What’s worse, simply accessing your content may no longer be a reliable indicator of purchase intend. Joel uses the term “fuzzy funnel” to describe the undeterministic process that customers follow these days: the new B2B buying process is anything but linear, deterministic and under the B2B salesperson’s control.
So what comes after inbound marketing? If accessing your content is no longer a reliable indicator of purchase intent, then how to best measure customer interest?
I asked Joel some questions on it via e-mail and got his permission to publish his answers on this blog:
Do you see more B2B buyers demanding instant and self-service access to the product or service (rather than just to information and education about the product)?
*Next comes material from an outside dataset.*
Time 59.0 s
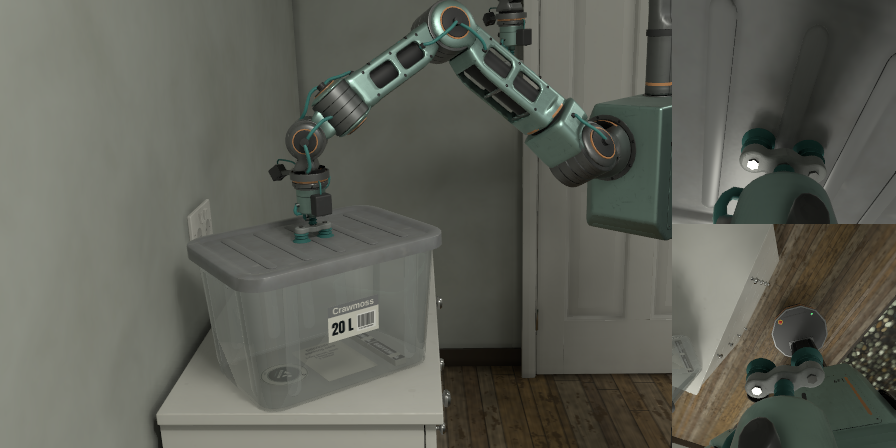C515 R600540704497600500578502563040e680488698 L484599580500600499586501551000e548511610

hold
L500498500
Joel: I think in general, B2B buyers want a trial whenever it is possible. A brochure or a video is great, but they are no substitute for test driving the actual product you plan to buy. It’s more educational, more convincing, and more comforting to see the real thing. And, given the choice of getting it immediately without a salesperson looking over their shoulder vs. scheduling a demo or a pilot that will be designed to hide any flaws, most B2B buyers will choose the former. However, I prefaced all this with “whenever it is possible.” Some products are so complex that it is simply too much work for the buyer to go it alone, especially those that need extensive configuration, imported data and integration and before they are useful, and in these cases the buyer will actually prefer to lean on the advice and assistance of a salesperson.
2. Do you see a strong correlation between trial sign-up and product usage and the conversion to a paid customer (as compared to say, downloading a white paper)?
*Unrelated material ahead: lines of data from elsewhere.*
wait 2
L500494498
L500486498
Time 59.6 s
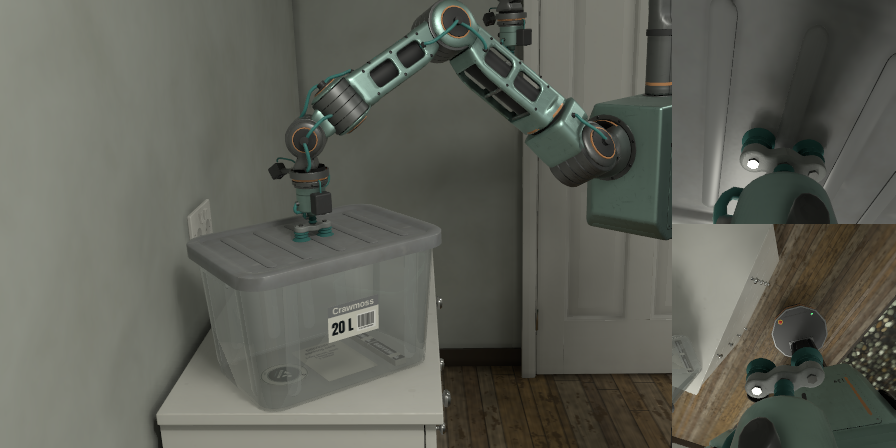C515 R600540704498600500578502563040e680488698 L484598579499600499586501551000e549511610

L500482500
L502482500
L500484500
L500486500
Joel: Absolutely. Test driving the real thing demonstrates more interest and requires more commitment on the part of the buyer than reading a piece of content.
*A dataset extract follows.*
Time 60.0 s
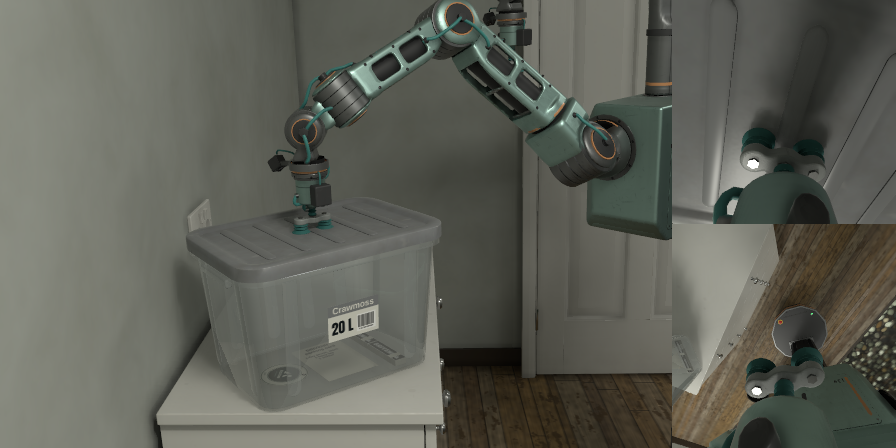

3. Do you see marketing automation systems, which you mention in your article, integrating trial usage related metrics into their lead scoring algorithms?
Joel: If they are smart marketers they will. As I mentioned, trial and usage demonstrate interest and commitment. If the statistics are segmented, e.g, what is tried and used, they also show interest at the feature/function level, which can be used in both marketing campaigns and sales calls. For all these reasons, trial and usage statistics are probably some of the strongest indicators you could integrate into a lead score.
Of course, I very much agree with Joel. Participating in a trial is the best possible indicator of potential customer commitment. Of course, I also believe that not all trial customers are created equal. As we discussed in a previous post: a prospect with many users and many hours of trial usage is a hotter prospect than a trial user who only logged in once. And yes, of course Totango can help you figure out who these hot prospects are!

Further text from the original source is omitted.